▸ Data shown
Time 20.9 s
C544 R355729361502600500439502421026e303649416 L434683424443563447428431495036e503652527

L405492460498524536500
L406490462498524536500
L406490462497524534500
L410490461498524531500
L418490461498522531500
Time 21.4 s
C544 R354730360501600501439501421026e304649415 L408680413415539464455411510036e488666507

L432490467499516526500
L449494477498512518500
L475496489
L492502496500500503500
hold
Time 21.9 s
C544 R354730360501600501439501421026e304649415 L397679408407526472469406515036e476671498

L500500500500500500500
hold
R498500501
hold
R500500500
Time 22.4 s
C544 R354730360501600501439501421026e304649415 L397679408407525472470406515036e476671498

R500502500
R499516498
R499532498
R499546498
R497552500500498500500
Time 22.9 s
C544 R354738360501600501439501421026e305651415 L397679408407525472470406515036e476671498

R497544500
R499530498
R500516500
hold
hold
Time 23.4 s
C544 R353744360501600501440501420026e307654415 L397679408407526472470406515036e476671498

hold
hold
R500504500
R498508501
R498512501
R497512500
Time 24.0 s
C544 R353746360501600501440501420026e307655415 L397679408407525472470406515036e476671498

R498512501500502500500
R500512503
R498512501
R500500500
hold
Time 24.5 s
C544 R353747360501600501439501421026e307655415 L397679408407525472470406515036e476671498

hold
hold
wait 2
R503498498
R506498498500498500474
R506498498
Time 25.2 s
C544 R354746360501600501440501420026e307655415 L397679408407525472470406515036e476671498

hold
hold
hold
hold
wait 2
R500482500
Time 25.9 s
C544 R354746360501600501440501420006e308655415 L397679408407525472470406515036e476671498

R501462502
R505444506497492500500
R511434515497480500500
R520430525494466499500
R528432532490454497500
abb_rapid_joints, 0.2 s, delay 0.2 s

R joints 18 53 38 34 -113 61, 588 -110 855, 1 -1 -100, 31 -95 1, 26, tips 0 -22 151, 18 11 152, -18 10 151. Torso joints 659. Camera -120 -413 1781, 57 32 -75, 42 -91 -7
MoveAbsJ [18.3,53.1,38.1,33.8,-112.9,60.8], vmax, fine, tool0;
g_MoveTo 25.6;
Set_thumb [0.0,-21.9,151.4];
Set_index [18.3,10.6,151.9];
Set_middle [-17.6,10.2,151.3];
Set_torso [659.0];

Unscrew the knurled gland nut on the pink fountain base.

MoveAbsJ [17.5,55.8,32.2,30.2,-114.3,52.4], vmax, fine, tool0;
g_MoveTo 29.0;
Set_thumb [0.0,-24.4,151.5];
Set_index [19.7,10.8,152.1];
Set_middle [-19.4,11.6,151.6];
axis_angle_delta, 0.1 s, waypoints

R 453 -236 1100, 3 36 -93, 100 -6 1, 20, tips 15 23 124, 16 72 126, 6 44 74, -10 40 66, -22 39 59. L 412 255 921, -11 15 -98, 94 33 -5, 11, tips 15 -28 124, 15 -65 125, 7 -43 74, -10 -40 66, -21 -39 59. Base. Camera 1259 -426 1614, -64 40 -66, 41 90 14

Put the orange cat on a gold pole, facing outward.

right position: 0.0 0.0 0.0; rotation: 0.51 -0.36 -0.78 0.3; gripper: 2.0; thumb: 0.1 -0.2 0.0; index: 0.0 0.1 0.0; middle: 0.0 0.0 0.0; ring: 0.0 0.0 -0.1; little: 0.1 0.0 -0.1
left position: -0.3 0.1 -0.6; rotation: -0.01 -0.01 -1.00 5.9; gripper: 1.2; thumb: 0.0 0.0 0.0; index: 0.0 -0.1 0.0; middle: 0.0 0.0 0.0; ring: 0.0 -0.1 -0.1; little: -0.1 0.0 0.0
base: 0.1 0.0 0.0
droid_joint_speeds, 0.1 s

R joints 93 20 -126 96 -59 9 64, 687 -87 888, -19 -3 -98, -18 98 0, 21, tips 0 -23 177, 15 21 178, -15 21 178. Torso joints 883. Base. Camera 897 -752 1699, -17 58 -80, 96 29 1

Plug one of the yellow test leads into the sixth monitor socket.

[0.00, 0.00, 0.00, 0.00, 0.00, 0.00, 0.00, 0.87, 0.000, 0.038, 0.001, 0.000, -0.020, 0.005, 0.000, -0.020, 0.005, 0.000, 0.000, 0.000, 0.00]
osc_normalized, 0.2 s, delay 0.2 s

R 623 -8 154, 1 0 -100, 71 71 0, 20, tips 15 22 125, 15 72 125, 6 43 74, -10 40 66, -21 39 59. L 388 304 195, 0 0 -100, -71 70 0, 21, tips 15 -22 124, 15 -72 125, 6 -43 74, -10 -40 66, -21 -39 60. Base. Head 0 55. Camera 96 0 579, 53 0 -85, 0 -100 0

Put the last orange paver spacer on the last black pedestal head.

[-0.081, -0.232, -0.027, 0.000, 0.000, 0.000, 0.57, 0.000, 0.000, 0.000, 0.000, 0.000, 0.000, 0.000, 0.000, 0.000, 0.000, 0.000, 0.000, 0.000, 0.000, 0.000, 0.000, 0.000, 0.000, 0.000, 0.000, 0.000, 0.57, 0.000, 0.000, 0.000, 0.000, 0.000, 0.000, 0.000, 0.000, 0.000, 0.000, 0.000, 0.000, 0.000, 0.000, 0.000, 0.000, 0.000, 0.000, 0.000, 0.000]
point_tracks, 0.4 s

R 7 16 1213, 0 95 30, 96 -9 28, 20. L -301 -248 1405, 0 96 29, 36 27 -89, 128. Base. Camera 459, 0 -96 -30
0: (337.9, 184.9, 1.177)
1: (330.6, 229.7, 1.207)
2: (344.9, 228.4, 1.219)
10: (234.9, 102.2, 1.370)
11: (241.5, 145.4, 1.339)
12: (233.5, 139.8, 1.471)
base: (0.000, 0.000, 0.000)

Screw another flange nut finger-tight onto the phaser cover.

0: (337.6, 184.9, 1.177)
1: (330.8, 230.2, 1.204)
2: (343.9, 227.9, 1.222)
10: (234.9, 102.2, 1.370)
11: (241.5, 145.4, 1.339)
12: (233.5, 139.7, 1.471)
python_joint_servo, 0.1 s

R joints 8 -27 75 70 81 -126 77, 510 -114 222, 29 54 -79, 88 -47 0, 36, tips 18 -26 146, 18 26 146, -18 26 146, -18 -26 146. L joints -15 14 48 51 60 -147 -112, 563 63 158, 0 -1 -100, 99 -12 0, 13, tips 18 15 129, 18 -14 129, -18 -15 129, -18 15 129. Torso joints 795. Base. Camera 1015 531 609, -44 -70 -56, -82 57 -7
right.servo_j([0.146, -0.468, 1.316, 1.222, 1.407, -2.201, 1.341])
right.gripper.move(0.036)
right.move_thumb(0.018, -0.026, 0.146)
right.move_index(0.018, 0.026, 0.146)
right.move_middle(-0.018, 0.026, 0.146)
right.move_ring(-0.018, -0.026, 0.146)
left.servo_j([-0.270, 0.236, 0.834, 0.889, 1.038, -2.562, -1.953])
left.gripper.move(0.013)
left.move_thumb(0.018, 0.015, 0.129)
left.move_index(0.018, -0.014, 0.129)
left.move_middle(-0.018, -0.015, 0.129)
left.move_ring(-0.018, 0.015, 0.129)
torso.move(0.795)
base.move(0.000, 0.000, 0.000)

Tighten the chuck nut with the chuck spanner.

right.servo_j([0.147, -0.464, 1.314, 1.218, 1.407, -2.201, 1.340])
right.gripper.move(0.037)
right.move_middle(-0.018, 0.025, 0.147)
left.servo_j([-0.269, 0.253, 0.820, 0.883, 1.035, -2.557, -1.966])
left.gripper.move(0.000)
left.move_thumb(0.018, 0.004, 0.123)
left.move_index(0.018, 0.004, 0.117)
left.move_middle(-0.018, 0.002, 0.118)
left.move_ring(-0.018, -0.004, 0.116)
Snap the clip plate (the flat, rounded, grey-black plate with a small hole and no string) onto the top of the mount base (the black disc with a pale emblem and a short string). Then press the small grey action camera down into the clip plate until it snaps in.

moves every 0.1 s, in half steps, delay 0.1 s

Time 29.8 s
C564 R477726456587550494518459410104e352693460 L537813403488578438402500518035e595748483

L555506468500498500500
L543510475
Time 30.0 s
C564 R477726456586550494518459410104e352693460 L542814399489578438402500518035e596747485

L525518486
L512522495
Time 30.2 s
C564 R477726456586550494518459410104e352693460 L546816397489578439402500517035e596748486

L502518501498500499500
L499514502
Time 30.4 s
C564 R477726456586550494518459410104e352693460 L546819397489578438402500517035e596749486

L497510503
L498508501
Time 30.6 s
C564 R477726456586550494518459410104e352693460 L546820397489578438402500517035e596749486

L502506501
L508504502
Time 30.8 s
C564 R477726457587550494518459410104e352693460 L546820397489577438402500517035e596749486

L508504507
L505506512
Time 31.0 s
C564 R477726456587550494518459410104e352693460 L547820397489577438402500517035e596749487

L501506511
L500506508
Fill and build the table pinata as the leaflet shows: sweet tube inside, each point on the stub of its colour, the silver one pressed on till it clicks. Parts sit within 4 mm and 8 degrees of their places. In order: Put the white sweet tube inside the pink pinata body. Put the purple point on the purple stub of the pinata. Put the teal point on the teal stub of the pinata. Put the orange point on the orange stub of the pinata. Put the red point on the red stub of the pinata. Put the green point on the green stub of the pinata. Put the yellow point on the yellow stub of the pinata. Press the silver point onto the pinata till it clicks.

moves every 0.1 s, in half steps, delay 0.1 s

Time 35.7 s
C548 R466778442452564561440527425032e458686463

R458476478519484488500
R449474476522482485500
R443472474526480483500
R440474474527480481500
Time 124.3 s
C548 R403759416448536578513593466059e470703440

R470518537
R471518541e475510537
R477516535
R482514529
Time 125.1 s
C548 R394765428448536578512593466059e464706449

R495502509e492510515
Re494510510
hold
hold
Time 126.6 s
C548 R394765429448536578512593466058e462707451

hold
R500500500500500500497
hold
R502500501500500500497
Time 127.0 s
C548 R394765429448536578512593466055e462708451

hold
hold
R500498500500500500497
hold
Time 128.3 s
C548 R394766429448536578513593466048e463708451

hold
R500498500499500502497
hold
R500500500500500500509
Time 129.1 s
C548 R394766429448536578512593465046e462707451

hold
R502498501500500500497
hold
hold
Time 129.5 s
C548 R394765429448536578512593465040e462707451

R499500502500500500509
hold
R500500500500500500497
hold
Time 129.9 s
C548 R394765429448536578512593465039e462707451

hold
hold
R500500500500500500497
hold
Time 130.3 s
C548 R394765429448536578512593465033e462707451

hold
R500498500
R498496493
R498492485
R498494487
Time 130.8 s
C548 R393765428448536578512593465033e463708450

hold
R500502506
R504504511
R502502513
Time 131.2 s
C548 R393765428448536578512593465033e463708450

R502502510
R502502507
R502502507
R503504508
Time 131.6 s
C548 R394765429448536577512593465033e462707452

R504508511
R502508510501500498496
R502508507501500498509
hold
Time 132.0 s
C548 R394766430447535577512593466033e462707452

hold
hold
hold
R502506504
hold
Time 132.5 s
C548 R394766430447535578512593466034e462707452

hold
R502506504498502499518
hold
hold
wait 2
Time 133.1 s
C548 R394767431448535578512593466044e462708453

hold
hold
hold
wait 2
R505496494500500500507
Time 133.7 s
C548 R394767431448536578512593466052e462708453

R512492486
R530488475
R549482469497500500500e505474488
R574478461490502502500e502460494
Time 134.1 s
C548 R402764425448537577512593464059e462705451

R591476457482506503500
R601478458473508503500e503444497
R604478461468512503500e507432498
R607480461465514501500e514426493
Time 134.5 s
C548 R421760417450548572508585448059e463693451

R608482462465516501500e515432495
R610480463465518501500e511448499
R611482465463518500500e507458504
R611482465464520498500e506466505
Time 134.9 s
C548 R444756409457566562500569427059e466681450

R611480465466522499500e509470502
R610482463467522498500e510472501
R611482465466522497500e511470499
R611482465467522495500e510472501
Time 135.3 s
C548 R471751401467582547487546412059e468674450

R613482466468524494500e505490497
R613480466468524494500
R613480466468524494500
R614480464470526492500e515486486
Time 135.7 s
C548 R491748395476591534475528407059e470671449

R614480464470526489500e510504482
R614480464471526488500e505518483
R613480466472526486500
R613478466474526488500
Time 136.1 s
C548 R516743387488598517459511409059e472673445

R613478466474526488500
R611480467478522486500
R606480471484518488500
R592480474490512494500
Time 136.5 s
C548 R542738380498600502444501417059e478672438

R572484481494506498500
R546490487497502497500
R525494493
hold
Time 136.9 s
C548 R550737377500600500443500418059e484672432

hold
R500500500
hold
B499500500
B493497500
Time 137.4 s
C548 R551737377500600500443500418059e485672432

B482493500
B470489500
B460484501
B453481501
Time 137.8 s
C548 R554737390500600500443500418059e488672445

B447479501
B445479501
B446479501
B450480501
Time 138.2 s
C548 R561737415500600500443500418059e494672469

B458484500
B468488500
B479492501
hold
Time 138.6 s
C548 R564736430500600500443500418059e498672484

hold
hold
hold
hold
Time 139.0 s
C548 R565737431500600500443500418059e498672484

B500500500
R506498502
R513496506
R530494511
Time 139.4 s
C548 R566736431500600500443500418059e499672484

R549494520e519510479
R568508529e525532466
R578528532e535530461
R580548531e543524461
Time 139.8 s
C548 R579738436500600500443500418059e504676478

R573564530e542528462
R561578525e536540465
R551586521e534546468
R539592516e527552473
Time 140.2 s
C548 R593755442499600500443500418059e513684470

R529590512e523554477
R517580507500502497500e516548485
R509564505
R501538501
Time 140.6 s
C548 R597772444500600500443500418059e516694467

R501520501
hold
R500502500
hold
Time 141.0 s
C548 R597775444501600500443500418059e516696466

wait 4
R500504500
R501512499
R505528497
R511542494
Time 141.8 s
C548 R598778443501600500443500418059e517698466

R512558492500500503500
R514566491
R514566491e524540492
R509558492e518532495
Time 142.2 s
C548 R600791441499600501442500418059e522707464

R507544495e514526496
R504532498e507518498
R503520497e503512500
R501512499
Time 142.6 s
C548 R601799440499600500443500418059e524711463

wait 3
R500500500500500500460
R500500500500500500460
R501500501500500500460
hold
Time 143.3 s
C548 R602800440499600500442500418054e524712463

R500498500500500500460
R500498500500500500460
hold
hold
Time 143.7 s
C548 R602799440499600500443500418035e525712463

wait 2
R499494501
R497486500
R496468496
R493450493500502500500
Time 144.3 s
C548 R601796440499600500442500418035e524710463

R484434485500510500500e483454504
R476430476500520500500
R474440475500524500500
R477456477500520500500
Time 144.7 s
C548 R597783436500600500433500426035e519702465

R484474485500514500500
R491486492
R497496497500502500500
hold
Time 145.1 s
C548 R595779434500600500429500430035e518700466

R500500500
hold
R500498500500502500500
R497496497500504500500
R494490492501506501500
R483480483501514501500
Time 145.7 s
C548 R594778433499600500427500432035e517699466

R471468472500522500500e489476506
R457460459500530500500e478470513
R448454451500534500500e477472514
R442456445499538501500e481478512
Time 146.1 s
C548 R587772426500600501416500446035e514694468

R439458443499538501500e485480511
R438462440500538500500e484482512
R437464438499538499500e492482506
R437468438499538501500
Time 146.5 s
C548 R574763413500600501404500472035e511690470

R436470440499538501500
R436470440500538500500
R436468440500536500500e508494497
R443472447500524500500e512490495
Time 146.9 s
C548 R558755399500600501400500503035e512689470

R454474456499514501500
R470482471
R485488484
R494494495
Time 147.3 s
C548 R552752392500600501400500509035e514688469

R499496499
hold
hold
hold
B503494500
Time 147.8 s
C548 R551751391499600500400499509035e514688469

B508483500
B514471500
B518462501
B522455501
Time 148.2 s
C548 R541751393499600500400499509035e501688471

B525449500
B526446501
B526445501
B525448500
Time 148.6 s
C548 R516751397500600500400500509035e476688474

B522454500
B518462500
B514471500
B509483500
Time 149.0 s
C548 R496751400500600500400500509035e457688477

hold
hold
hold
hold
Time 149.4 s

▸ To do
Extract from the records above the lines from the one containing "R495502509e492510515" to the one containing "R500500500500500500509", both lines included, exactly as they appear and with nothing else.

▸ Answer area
R495502509e492510515
Re494510510
hold
hold
Time 126.6 s
C548 R394765429448536578512593466058e462707451

hold
R500500500500500500497
hold
R502500501500500500497
Time 127.0 s
C548 R394765429448536578512593466055e462708451

hold
hold
R500498500500500500497
hold
Time 128.3 s
C548 R394766429448536578513593466048e463708451

hold
R500498500499500502497
hold
R500500500500500500509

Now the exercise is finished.